A glance through the open portal revealed no sign of emerging daylight, though he could only guess at the actual hour. Jon-Tom had brought back from the Otherworld a device he called a watch, though Buncan couldn’t understand why it wasn’t called a time. It was a portable clock. Half of him wished the gadget was presently encircling his wrist so he could know the exact hour, while his other half wanted to remain ignorant. Morning would come soon enough.

Sorry, Dad. Sorry, Mom. This isn’t how it was supposed to be. The world, he thought, could be very uncooperative.

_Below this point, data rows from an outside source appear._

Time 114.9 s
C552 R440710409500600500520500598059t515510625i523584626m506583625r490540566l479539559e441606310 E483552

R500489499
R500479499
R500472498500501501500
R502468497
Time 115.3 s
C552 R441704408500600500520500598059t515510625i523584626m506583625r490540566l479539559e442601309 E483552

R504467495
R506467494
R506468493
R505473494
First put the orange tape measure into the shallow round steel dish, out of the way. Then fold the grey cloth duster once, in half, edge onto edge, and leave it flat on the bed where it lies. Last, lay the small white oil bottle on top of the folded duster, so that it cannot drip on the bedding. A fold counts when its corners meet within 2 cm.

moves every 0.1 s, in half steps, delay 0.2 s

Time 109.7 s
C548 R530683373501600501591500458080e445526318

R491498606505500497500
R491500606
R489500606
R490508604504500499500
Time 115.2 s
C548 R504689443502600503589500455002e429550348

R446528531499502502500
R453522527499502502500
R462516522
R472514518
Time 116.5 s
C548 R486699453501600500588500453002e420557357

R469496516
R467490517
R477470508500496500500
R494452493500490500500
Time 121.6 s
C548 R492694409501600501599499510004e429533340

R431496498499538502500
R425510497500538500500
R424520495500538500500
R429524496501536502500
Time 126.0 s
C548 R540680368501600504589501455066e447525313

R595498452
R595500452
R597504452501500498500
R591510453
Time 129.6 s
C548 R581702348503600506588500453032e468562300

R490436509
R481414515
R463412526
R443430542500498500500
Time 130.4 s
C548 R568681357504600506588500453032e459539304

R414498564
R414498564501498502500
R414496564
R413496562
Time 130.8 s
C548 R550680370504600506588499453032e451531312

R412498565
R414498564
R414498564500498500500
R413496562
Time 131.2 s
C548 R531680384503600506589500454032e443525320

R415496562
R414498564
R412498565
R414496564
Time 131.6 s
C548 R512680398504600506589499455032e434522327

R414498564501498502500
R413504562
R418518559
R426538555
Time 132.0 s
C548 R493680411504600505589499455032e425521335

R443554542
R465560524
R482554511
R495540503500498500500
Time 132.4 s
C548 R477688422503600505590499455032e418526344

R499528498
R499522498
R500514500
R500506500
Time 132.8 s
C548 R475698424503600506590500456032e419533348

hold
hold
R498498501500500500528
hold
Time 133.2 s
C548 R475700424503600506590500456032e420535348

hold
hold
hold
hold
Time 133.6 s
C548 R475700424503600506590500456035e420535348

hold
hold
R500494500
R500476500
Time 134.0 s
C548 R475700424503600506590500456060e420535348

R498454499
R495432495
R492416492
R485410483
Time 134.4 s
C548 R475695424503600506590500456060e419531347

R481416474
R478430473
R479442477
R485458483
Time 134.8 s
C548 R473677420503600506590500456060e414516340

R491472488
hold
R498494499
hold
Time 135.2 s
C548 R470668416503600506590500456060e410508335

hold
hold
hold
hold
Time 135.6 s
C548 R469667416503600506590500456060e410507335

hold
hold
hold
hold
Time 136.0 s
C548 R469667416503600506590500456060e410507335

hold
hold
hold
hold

Not the guard, though. He’d drifted off again, his head drooping onto his right shoulder. Buncan struggled mightily with his wrists and succeeded only in exhausting himself. If anything, the leather strands seemed to grow tighter, threatening to cut off the circulation to his hands. The otters were half asleep themselves, while Viz emitted soft whistling snores from the cross-pole from which he hung.